Brandee Carlson heads to the University of Colorado, Boulder, to collaborate with Prof. Irina Overeem in the Institute of Arctic and Alpine Research. Dr. Carlson is exploring delta front processes of Arctic rivers, focusing research in Greenland, where under warming climate conditions, river sediment supply is increasing due to rapidly retreating glaciers and thawing permafrost. Dr. Carlson plans to investigate how failures on multiple Arctic deltas vary by water and sediment discharge. Her work includes several field campaigns combined with CU’s extensive remote sensing capabilities. The project dovetails with her previous work on the Yellow River delta but will ultimately expand her expertise to include sediment transport at a variety of delta fronts and climate conditions.
Tian Dong will study how physical processes shape river morphology, working with Dr. Timothy Goudge at the University of Texas at Austin. Tian will develop new metrics to distinguish between meandering and braided river patterns, from sediment deposits, drill cores, remote sensing, and the rock record. The goals are to identify the prevalence of these river types for the past eon of earth’s history and improve groundwater reservoir models. Ultimately, the metrics may be translatable to the paleoclimate record of other terrestrial planets, including Mars.
Andrew Moodie will collaborate between Stanford University and the University of Texas, working with Drs. Jef Caers and Paola Passalacqua, respectively. Dr. Moodie’s project seeks to improve an understanding of subsurface delta sediment distribution and ground fluid movement, using machine learning algorithms. The aim is to distinguish how multiple natural and anthropogenic factors, including as sea level change and infrastructure development, influence delta systems.

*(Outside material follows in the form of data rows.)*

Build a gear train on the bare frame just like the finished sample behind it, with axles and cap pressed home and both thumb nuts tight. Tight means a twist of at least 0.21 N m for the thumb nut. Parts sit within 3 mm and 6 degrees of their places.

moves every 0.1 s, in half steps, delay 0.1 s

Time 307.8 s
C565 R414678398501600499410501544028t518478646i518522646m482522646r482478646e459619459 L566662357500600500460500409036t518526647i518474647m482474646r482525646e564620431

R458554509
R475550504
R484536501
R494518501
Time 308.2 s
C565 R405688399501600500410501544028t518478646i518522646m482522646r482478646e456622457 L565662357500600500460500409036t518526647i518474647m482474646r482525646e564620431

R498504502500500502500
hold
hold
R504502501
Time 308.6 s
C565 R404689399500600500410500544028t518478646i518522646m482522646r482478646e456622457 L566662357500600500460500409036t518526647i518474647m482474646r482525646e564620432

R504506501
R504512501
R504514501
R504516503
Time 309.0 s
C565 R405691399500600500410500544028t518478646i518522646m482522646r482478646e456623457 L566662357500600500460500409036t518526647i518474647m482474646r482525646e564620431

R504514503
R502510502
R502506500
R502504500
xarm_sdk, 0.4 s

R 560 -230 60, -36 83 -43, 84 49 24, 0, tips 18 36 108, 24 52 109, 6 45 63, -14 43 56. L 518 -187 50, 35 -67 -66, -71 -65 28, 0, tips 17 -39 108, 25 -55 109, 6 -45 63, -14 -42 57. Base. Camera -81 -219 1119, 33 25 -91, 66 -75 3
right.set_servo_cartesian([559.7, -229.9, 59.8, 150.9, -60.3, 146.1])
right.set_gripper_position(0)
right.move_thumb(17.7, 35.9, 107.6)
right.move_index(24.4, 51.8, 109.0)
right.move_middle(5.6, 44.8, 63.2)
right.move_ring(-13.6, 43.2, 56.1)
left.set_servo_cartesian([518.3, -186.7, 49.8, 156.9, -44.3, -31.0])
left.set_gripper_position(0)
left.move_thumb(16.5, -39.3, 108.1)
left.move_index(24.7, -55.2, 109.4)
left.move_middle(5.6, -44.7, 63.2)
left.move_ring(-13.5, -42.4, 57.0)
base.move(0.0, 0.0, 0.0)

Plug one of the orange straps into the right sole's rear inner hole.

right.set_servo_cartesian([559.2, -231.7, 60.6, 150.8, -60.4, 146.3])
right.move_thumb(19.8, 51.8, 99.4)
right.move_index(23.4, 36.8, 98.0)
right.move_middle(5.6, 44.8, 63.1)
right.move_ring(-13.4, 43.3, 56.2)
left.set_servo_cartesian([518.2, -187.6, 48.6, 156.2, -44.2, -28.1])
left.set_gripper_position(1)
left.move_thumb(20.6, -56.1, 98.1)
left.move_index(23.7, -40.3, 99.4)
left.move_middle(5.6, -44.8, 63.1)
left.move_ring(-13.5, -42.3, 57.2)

According to Andrew, “Our understanding of subsurface fluid transport in river deltas is limited. Improving our ability to manage water resources and mitigate pollutant transport lowers risk to societal health. And predicting ground-fluid transport relies on models to constrain subsurface composition, however due to the complexity of river-delta environments, accurate assessments are difficult. Using machine learning to better constrain environmental heterogeneity will benefit society and the cultures that live on deltas globally”.
Although the group splits at the end of the academic term, all agree that their experiences at Rice have collectively enhanced their future as scientists and mentors.
“Lessons learned abroad were brought back here” [to Rice] says Brandee. “Countless hours of discussion, sharing ideas on white boards and helping write each other’s codes all enhanced our scientific successes.”
Nittrouer concludes, “Rice’s motto is ‘Unconventional Wisdom’. When I view the accomplishments of these students, I can’t help but applaud their unconventional generosity, humility, and determination. These students selflessly helped one another, and thanks to the support here at Rice, there was no lack for opportunity”.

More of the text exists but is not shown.